Setting new goals

Travis Roy describes life-changing injury, meeting new challenge
March 27, 2015

Travis Roy has always been a goal setter.


Travis Roy shared his story with about 150 people in the

Odeum in the Rubin Campus Center.

As a boy, that meant someday playing hockey for a top Division 1 college, moving on to the National Hockey League, maybe even making the U.S. Olympic team.

Now, Roy’s goals are much more modest, but no less important to him. One day, he’d like to brush his teeth again, or perhaps drive a car.

Roy crashed headlong into the boards just moments after stepping onto the ice in his first college hockey game, and the injury left him a quadriplegic. Ever since that life-changing mishap almost 20 years ago, Roy has been doggedly working his way back to independence. Tuesday, he shared his story with about 150 people in the Odeum in the Rubin Campus Center in a talk hosted by the Robert A. Foisie School of Business.


Travis Roy described how his life-changing accident occurred

just 11 seconds into his first shift as a Boston University hockey player.

Near the beginning of Roy’s presentation, he showed a video of the accident that occurred just 11 seconds into his first shift as a Boston University hockey player. Roy races to a corner of the rink chasing the puck, then falls behind an opposing player into the boards. Soon he’s surrounded by players, coaches, officials, a doctor and his father. It’s hard to watch the video as Roy sits below the overhead screen in his motorized wheelchair.

“I think I knew almost immediately,” he recalled, adding that he told his father that his neck hurt and he couldn’t move.

A PROMISING START

October 20, 1995, began as the best day of Roy’s life. He was tapped as just a freshman to start his Division 1 hockey career.
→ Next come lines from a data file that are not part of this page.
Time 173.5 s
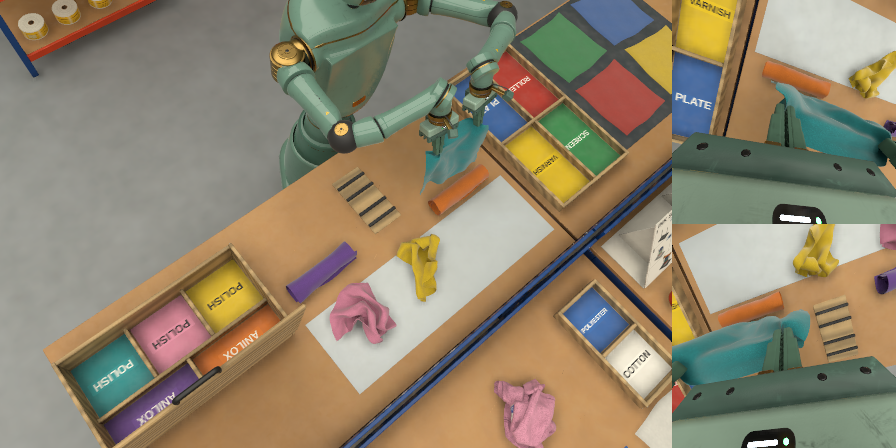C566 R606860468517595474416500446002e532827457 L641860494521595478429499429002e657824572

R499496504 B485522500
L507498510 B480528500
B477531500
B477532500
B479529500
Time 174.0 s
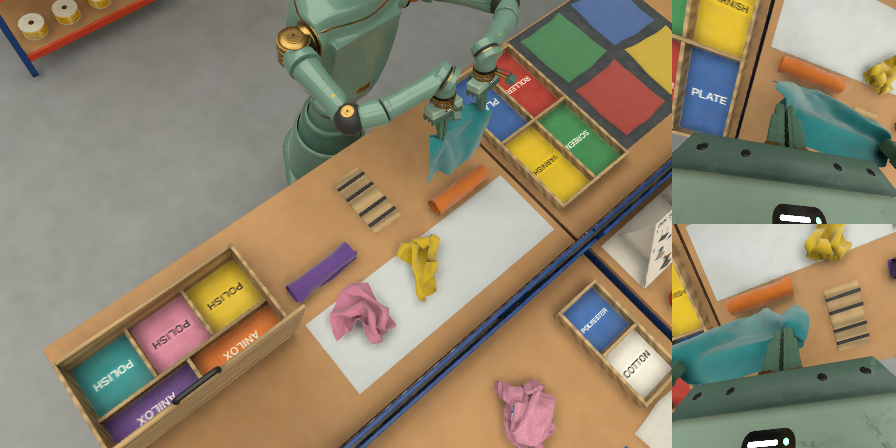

He got his first custom-made hockey stick. The national championship banner from the previous season was raised at BU as his parents and high school coaches watched in the stands. And it ended when he fell and fractured his fourth and fifth vertebrae.

Roy said to that point, he had chosen his course in life. Now, a new challenge had chosen him and his goals had to change.

It hasn’t been easy.


After undergoing rehab, Travis Roy earned a degree in

communications at BU and established the Travis Roy

Foundation, which has raised $3 million for research into spinal

cord injuries and a similar amount to help quadriplegics

become more independent.

Roy spent four months in the hospital in Boston, then six more in rehabilitation in Atlanta. It was in rehab that he decided to take control of his life, saying it was hard not to be positive with the support that surrounded him and fundraising on his behalf, including a donation of $7.23 from a kid’s piggybank.

Even though the reality of his situation set in once he sat in a wheelchair, he told himself, “A day in a wheelchair is infinitely better than lying in a hospital bed.” Plus, others in rehab were worse off. “I was one of the lucky ones,” he said.

Rather than be bitter or resentful, he set new goals from himself: finishing rehab, going back to school for his degree, becoming as independent as possible and making a living.

SMALL ACCOMPLISHMENTS

Progress came slowly. He told how it took weeks to learn to feed himself, using his right arm, of which he has partial use. That first bit of food was a bagel, spread with cream cheese and butter. Difficult as it was, Roy derived a sense of satisfaction from that small accomplishment.

After rehab, Roy earned a degree in communications at BU; began the Travis Roy Foundation, which has raised $3 million for research into spinal cord injuries and a similar amount to help quadriplegics become more independent; wrote a book, 11 Seconds; and became a motivational speaker, with 35 to 40 engagements a year.

The message from his talks is aimed at a general audience, not just people with disabilities.

“I believe, in life there are times when we choose our challenges and there are other times when the challenges simply choose us,” he said. “It’s what we do in the face of those challenges that define who we are and, more importantly, what we can and will become.”

“I can still laugh. I can still cry. I can still enjoy the people around me,” Roy said at the end of his talk. “I’m still the same Travis I always was, except now I’m rolling through life instead of skating.”